Children who received abstinence education were significantly less likely to become sexual active during adolescence than were children who were merely offered classes in safe sex.
Of course, we are talking about the age of the onset of sexual intercourse. If we were merely talking about various forms of pre-coital stimulation there wouldn't be a need to mention condoms.
In the study, one group of children was told that they could choose between abstinence and sexual activity. Another group was told that they could choose between safe and unsafe sex.
The first approach assumed that children, even adolescents, have a choice about whether or not to engage in sexual intercourse. The second approach assumed that they were going to do it anyway, thus, that the issue was whether or not to use a condom.
I find it strange and perplexing that so many people believe that the fundamental moral issue about sexuality is whether or not to use a condom.
Anyway, the abstinence approach is not the province of right-wing zealots and repressed Puritans. When it comes to teen-aged girls-- the target audience of this indoctrination-- most parents would be more than happy that their daughters not rush into ill-considered sexual adventures, even with a condom.
Most parents of teen-aged girls, especially most mothers, are horrified at the prospect of their daughters engaging in advanced sexual experimentation during early adolescence.
The second approach, the condom-based approach-- is the province of most self-appointed experts. Unfortunately, these experts are motivated less by science and more by their own cultural imperatives.

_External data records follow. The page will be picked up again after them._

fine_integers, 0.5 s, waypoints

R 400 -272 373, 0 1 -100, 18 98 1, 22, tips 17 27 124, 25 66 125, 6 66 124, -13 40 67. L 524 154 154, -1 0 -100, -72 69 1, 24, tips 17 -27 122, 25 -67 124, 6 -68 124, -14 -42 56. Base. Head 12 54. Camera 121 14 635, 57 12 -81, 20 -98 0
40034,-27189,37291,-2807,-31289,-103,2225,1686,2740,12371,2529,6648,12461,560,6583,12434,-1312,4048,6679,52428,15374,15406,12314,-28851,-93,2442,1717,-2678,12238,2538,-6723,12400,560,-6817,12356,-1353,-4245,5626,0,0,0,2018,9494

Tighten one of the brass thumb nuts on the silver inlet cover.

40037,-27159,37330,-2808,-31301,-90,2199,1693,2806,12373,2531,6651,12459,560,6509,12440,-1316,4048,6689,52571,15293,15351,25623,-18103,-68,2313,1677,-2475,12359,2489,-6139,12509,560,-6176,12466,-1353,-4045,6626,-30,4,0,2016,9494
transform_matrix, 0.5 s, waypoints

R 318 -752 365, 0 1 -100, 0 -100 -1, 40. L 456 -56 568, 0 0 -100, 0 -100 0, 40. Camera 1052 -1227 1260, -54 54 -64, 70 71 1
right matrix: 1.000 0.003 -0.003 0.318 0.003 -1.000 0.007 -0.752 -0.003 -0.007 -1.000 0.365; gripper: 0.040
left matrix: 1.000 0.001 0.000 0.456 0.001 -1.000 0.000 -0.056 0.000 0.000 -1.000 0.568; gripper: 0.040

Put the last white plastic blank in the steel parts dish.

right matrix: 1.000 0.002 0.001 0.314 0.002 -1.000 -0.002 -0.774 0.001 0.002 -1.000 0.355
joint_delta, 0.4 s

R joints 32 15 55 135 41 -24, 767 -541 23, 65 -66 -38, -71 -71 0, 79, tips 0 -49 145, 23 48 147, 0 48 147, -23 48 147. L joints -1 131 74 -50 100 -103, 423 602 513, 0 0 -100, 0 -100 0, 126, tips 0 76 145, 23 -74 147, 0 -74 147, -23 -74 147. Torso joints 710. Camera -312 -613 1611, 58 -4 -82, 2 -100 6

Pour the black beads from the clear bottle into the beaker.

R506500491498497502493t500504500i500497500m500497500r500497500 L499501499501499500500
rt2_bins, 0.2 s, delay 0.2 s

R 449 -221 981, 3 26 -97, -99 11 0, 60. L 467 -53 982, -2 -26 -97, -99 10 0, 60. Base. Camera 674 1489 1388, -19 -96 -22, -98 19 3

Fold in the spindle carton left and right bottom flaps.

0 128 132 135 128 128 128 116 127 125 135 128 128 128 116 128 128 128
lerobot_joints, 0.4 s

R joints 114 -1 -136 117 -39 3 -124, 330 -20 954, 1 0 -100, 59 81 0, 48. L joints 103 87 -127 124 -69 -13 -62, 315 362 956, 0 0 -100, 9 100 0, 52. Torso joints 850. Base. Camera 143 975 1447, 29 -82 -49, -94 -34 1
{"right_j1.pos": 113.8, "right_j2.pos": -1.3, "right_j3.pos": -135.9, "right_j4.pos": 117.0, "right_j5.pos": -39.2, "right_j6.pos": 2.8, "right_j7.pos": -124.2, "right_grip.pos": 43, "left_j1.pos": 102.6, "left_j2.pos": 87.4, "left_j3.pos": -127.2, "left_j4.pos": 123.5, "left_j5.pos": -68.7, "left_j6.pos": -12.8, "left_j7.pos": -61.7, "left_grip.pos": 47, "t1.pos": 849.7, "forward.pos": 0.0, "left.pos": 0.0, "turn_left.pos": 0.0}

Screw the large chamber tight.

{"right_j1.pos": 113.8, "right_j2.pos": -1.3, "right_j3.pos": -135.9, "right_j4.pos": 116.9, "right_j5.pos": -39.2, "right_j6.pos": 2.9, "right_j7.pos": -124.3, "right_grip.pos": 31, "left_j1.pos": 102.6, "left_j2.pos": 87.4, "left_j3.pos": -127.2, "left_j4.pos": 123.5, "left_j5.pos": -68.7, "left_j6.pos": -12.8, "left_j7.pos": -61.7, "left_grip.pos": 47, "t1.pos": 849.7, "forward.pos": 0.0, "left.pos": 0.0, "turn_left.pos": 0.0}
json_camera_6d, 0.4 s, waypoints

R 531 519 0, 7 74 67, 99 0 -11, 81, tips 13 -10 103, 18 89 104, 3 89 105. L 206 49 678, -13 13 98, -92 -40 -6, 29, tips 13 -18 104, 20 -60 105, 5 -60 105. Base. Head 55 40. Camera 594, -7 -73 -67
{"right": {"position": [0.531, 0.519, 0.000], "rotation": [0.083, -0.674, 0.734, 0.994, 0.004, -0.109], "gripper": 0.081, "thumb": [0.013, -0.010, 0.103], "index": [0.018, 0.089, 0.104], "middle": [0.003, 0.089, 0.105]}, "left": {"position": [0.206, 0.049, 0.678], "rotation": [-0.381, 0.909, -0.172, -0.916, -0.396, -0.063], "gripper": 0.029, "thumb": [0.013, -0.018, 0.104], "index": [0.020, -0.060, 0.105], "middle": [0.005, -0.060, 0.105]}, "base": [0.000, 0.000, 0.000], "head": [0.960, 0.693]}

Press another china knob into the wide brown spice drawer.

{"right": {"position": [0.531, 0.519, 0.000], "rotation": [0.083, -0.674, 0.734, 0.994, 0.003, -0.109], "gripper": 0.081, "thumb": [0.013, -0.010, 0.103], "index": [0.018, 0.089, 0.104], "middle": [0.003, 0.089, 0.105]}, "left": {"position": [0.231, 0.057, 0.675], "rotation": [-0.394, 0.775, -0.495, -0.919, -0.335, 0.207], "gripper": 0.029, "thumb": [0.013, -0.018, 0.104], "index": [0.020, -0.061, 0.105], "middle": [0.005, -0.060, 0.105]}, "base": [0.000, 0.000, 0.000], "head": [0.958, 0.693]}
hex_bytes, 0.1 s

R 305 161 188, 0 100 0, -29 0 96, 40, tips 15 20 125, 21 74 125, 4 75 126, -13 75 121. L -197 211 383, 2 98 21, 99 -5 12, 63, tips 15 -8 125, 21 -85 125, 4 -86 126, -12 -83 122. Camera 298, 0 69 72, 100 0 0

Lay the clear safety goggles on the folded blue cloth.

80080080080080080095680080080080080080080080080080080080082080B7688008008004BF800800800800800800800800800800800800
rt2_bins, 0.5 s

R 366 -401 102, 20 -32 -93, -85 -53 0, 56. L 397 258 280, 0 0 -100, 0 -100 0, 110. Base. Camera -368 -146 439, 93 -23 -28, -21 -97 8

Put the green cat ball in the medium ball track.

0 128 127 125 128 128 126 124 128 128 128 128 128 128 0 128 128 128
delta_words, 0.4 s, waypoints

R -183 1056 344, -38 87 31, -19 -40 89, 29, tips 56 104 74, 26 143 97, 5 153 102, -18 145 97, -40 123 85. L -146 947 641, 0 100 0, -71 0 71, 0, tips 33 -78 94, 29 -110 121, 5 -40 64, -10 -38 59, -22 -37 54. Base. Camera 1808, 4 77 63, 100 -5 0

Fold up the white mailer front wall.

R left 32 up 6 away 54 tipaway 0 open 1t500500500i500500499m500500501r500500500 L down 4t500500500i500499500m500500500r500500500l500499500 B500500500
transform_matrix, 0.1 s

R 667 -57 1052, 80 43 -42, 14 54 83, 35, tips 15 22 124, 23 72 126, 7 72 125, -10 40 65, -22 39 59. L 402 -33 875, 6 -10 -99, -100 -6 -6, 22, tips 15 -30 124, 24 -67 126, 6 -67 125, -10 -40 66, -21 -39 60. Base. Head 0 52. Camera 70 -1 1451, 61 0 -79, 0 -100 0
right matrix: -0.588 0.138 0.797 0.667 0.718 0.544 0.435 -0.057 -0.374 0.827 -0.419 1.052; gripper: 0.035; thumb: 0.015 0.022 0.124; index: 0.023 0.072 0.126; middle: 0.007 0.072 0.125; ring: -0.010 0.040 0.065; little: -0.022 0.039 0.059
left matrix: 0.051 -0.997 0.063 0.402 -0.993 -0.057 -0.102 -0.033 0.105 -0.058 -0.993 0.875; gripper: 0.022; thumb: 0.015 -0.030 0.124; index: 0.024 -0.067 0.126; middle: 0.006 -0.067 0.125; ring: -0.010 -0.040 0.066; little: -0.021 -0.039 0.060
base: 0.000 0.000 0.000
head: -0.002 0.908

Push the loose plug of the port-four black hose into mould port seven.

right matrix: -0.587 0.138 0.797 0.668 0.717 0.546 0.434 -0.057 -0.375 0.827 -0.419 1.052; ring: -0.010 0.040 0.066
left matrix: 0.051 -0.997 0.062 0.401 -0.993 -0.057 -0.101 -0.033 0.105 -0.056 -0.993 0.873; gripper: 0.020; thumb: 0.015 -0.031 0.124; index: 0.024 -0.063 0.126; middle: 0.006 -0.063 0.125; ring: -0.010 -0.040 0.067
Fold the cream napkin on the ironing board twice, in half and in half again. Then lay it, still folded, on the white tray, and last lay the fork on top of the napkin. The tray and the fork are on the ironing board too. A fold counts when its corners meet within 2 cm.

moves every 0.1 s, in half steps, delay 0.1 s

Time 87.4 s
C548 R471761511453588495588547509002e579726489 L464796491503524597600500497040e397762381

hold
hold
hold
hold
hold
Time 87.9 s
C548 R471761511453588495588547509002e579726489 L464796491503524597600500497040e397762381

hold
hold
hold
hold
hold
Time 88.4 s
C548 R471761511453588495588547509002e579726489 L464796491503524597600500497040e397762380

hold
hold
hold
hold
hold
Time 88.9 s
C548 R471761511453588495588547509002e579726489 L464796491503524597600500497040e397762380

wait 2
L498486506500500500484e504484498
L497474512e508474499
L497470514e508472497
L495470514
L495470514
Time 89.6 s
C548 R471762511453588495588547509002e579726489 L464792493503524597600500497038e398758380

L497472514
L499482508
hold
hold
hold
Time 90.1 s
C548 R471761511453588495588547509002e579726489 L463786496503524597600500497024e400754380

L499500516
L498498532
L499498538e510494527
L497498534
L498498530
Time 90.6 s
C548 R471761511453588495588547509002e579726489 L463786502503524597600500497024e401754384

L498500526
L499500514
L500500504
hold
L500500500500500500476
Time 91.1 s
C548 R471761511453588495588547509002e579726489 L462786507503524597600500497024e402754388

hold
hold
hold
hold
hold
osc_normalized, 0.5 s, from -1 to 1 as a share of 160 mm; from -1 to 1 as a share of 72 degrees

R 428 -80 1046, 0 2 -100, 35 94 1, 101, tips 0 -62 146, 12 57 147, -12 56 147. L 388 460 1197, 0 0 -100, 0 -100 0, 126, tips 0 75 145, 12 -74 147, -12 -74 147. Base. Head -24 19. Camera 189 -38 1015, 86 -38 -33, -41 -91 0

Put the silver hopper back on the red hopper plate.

Their ultimate goal is to trump parental authority, the better to induce children to ignore their parents and follow the lead of these Pied Pipers. This will help alienate children from the dominant culture and help turn them into countercultural warriors.
The experts often base their argument on an assumption that they take as self-evident but that is pure nonsense. They begin by saying that all teenagers are going to do it anyway-- cosi fan tutti, as they used to say-- and therefore that we do them a service by explaining how not to get pregnant or sick.
Call it cultural indoctrination masquerading as hygiene.
Rest assured that children pay close attention to experts. When it comes to sex, especially, they are avid to learn.
They are prone to accept the word of experts as truth, not necessarily about what is good or bad but about what is normal and cool.
They will from their safe sex lessons that adolescent sexual experience is normal, and that if they are not having it they are abnormal.
And yet, the notion that all adolescents at all times and in all places have sex is patent nonsense. All adolescents have burgeoning sexual desires and impulses. All of them are somewhat overwhelmed by these hormonally-induced impulses. They all need time to sort out their feelings and to make an informed decision about how they should live their sexuality.
Being incipient adults adolescents do have a choice. And it is appalling to allow them to believe that if they decide to abstain for a time from random sexual encounters they are abnormal or uncool.
They cannot make an informed decision if the only real choice is whether or not to use a condom.
I am sure that the safe sex approach pays lip service to love. But when it assumes that adolescents are going to be sexually active it leaves little place for the fundamental moral issue concerning sexuality: doing it with the right person at the right time in the right place under the right circumstances.
Everyone gets it wrong from time to time. When you get it wrong you will experience a trauma. Adults have usually developed the emotional skills to deal with such traumas.
Teenage girls most often have not. They are the ones most likely to be traumatized by ill-considered sexual adventures. And they are the ones most prone to adapt self-destructive behaviors in an attempt to deal with painful emotions.
If they have heard that sexuality is a normal and beautiful part of human being they will not understand why they feel so badly. And they will feel even worse about themselves for as much.
To encourage them to incur such risks is simply irresponsible.